Morgan didn’t reply. He was too horror stricken by the sight of men and women, their wrists and ankles still manacled together jumping into the water to almost certain death. He looked around for any signs of telltale fins. In these warm waters, there would be a danger for sharks. There was not much time left. In fact, they were too late to offer much assistance. The damaged ship began a slow spin downward as if it were caught in a whirlpool. The stern sank first, disappearing under the waves as the bow pointed upward. Morgan looked at the rapidly sinking bow, and then, amazed at what he saw, he raised the spyglass, again pressing it closer to his eye. It was unmistakable. There, underneath the bowsprit, was the ship’s figurehead, a carving of a sea serpent. It was just like the Charon’s figurehead.

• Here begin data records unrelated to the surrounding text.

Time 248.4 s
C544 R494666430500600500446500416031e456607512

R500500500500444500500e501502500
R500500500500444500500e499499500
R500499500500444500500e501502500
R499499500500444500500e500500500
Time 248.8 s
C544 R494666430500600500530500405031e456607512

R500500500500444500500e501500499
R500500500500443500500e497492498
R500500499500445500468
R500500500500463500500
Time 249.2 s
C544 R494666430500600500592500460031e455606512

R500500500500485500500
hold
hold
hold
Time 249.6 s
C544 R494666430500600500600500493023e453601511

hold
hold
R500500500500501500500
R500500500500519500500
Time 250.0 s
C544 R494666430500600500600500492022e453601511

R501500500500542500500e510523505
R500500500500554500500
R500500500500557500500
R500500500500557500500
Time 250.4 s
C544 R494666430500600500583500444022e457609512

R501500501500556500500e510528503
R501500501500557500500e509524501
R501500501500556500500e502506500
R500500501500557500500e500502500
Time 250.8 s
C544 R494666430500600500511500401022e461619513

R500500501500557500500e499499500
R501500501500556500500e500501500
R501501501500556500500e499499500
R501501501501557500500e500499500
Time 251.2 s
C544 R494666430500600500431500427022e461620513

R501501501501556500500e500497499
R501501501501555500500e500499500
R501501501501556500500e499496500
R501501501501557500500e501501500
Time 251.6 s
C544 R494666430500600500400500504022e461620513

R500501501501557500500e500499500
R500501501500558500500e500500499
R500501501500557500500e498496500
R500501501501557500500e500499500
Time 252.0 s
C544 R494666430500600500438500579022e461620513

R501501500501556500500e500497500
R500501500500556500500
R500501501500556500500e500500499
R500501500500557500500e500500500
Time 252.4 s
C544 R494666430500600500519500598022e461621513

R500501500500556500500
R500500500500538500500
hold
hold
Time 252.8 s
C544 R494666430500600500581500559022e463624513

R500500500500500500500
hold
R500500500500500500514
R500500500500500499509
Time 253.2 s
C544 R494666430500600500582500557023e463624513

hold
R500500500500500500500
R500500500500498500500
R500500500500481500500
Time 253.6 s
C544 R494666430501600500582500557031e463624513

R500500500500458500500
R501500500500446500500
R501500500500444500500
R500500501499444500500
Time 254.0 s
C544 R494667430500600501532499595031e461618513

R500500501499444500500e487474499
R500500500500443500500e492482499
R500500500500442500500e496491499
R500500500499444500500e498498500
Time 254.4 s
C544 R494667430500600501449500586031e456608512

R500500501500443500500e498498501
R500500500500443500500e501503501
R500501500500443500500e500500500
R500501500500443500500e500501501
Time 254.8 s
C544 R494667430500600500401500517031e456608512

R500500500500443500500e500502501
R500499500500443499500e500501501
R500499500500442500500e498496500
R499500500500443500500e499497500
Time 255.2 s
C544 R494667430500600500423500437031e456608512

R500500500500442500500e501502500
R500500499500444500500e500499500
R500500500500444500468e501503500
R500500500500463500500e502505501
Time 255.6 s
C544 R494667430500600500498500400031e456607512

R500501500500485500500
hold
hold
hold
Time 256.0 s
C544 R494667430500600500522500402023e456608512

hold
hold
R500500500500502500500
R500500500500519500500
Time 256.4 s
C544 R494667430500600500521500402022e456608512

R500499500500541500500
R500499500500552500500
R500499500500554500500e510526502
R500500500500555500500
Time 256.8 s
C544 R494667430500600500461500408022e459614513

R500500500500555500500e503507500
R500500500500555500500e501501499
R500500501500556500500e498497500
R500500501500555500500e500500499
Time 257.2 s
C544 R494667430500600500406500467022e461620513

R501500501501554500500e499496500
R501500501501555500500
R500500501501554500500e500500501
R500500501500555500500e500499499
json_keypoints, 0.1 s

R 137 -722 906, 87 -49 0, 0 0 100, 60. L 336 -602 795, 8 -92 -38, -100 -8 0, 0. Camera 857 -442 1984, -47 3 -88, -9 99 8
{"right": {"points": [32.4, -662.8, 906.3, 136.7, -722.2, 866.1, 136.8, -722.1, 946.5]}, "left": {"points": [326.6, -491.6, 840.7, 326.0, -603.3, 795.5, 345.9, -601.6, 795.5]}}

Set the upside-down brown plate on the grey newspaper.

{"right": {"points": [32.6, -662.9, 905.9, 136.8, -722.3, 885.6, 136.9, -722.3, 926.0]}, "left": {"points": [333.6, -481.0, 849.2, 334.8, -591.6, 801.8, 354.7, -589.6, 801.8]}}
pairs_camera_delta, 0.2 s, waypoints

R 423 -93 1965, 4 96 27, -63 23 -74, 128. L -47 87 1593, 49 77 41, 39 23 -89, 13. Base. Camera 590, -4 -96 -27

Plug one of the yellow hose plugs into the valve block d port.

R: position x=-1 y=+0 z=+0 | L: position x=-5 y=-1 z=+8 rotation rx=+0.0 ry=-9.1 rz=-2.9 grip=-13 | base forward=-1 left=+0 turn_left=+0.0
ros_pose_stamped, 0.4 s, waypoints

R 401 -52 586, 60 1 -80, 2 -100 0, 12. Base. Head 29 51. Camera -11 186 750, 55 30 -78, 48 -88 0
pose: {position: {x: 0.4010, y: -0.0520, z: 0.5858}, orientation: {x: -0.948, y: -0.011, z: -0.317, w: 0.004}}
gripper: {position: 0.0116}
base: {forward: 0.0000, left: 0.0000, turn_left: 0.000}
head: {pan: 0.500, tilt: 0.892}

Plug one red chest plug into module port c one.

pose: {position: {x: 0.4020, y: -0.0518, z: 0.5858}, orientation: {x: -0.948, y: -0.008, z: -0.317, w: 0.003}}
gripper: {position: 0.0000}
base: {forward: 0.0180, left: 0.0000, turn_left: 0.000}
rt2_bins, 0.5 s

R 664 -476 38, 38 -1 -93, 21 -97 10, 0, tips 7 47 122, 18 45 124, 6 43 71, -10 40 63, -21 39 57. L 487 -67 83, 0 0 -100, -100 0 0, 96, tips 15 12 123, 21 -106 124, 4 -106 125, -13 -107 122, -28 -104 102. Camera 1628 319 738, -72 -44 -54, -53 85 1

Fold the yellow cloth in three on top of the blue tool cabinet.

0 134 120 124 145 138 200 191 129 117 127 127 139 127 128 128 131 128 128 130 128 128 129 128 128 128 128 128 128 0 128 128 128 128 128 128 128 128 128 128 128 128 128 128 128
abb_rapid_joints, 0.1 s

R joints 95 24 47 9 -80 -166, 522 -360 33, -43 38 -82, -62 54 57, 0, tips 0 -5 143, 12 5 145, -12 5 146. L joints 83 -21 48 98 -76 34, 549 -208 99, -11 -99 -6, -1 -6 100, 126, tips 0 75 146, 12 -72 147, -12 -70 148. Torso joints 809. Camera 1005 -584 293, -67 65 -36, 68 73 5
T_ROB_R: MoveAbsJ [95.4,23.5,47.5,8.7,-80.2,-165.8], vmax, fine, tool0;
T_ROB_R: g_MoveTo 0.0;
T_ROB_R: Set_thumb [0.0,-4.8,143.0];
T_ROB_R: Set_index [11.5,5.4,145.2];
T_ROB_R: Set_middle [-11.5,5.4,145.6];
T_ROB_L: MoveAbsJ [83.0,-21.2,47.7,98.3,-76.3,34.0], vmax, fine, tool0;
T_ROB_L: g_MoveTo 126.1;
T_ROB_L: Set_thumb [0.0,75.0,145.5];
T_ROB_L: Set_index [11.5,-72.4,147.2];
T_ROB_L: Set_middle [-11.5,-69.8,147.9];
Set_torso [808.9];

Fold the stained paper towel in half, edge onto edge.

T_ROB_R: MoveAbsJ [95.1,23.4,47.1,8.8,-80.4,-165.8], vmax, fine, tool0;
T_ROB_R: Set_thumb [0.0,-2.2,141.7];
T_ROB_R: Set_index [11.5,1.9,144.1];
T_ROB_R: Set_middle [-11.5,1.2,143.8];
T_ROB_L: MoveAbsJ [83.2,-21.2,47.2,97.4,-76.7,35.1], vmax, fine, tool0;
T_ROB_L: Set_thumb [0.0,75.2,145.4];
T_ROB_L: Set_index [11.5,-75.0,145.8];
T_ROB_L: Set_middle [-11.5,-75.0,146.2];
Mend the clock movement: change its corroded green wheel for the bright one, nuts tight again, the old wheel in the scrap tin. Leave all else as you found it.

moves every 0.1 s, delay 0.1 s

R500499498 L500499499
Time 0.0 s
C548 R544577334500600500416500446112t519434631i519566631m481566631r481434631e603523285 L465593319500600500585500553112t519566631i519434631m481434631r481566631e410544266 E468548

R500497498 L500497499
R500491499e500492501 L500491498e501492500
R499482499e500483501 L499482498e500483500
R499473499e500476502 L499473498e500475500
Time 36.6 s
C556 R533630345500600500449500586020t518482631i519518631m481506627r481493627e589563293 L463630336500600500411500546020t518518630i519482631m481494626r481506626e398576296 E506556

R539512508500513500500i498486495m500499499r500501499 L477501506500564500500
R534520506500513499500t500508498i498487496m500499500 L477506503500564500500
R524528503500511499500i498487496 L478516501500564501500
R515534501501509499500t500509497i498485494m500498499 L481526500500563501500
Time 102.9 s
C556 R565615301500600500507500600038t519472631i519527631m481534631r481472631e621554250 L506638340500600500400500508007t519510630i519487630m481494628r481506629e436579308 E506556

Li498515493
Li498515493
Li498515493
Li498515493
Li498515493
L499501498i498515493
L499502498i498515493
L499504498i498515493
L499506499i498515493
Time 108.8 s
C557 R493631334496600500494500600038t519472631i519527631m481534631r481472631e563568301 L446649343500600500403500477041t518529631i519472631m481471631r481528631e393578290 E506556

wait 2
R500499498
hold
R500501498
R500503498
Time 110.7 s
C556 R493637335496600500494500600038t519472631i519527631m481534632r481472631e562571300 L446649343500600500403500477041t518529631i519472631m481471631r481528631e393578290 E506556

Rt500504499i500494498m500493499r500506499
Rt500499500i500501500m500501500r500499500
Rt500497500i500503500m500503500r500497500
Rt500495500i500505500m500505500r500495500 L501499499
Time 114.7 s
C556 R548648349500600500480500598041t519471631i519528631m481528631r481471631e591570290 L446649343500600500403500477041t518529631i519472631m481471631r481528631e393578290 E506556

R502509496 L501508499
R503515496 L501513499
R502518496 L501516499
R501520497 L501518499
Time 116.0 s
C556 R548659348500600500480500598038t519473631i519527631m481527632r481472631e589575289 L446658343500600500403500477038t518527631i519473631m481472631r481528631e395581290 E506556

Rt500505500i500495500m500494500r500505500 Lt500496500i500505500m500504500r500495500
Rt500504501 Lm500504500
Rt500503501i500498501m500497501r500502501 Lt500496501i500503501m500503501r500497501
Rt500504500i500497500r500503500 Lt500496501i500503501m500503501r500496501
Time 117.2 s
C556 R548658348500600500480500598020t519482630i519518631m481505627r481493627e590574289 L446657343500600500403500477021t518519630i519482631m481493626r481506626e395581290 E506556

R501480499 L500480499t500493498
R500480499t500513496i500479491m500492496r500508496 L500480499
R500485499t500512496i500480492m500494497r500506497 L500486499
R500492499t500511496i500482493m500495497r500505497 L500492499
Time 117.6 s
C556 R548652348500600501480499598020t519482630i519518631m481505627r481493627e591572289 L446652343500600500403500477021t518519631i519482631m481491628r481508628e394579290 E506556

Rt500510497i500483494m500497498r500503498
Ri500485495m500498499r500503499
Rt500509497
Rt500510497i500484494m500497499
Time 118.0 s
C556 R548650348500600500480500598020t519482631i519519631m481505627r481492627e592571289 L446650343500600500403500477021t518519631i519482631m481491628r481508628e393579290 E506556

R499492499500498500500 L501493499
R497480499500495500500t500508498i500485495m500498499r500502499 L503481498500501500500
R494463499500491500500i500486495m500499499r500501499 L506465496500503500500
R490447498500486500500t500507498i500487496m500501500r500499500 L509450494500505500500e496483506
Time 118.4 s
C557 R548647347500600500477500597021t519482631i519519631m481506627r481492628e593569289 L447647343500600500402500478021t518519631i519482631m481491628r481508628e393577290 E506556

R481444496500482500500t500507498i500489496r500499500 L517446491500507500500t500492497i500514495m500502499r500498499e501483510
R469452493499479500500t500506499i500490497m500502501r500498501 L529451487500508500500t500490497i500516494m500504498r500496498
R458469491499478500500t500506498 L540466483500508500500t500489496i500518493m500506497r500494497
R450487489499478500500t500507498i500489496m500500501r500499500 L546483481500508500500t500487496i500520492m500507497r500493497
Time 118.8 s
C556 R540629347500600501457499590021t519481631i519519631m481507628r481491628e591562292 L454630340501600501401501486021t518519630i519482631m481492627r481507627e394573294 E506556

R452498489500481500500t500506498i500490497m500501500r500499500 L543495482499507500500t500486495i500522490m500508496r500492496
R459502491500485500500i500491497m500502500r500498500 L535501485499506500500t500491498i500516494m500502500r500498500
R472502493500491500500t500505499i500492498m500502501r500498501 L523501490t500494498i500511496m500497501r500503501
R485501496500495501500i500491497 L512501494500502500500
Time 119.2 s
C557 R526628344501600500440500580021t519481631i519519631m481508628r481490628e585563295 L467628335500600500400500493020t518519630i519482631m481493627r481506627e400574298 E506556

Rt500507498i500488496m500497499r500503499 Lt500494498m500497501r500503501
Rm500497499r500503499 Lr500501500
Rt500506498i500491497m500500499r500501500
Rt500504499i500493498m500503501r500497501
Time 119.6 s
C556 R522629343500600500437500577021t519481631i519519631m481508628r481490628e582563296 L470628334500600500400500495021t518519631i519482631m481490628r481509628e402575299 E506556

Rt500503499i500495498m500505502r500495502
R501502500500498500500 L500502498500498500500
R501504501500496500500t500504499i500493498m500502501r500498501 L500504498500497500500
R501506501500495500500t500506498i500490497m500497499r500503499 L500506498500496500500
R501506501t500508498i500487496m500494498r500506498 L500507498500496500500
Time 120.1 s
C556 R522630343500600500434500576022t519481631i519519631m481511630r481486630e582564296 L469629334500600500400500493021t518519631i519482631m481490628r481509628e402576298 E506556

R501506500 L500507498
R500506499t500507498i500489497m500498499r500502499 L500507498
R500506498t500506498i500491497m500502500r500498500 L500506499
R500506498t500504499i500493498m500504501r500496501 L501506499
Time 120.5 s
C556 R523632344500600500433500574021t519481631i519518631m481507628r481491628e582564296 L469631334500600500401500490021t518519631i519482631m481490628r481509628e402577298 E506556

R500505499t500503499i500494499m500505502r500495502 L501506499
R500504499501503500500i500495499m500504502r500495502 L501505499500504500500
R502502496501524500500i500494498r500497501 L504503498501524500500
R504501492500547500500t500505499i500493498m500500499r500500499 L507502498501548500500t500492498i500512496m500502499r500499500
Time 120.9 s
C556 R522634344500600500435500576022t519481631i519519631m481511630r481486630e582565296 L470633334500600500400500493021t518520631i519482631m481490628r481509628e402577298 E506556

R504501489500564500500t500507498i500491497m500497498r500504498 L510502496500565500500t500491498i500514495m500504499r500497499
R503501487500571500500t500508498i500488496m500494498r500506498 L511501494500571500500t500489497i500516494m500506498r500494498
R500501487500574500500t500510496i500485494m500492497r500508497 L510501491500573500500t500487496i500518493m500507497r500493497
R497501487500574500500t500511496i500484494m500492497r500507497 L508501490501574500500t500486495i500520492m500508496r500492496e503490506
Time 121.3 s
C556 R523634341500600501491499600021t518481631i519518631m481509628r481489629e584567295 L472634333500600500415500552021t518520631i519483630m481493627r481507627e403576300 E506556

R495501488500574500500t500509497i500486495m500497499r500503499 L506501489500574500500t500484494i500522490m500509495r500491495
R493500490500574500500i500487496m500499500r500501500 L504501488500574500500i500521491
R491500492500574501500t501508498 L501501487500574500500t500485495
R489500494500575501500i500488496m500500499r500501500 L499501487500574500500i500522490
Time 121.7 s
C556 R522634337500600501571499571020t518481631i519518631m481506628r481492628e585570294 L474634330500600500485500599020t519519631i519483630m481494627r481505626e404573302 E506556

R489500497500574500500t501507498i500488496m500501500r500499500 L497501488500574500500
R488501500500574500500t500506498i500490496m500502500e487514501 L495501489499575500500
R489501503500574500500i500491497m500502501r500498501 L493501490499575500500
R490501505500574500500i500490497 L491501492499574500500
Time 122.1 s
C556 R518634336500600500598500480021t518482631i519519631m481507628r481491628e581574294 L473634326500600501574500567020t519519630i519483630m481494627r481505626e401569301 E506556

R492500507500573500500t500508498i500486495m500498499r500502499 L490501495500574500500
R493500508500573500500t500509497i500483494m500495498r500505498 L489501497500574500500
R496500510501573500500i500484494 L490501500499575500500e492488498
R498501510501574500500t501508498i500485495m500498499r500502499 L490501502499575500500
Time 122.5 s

Parts of the sinking vessel now shot upward, broken spars, hatch covers, pieces of doors, even brown bodies burst to the surface. There were shrieks for help, all in a strange tongue Morgan couldn’t understand. He could see heads tossed about in the waves, hands clutching upward momentarily, then disappearing. The ship was now swallowed up by the ocean. All that was left was floating debris, and about four dozen survivors who were clinging to pieces of the deck or hatch covers as they rose and fell amidst giant ocean swells.
Morgan gave the order to round the ship up into the high waves and wind and lower the quarter boats. The screaming had been replaced with an eerie quiet, interrupted only by faint pleas for help. He and Icelander went out with four other sailors in one of the boats and began rowing through the debris, pulling aboard the survivors who were clutching pieces of the yards and the spars. Their gaunt, anguished faces were filled with fear as they were hauled aboard. Along with the other quarter boat, they were able to save about thirty people before they gave up the search as futile and rowed back to the ship. It was one of the ship’s younger sailors who spotted a board with some writing on it and snared it as they went by. It appeared to be the ship’s name, Serpente Preta. Morgan wondered if the Charon’s name had been changed or maybe this was another ship owned by Blackwood. Once aboard the packet, he instructed Mr. Nyles to mark the latitude and longitude of this place.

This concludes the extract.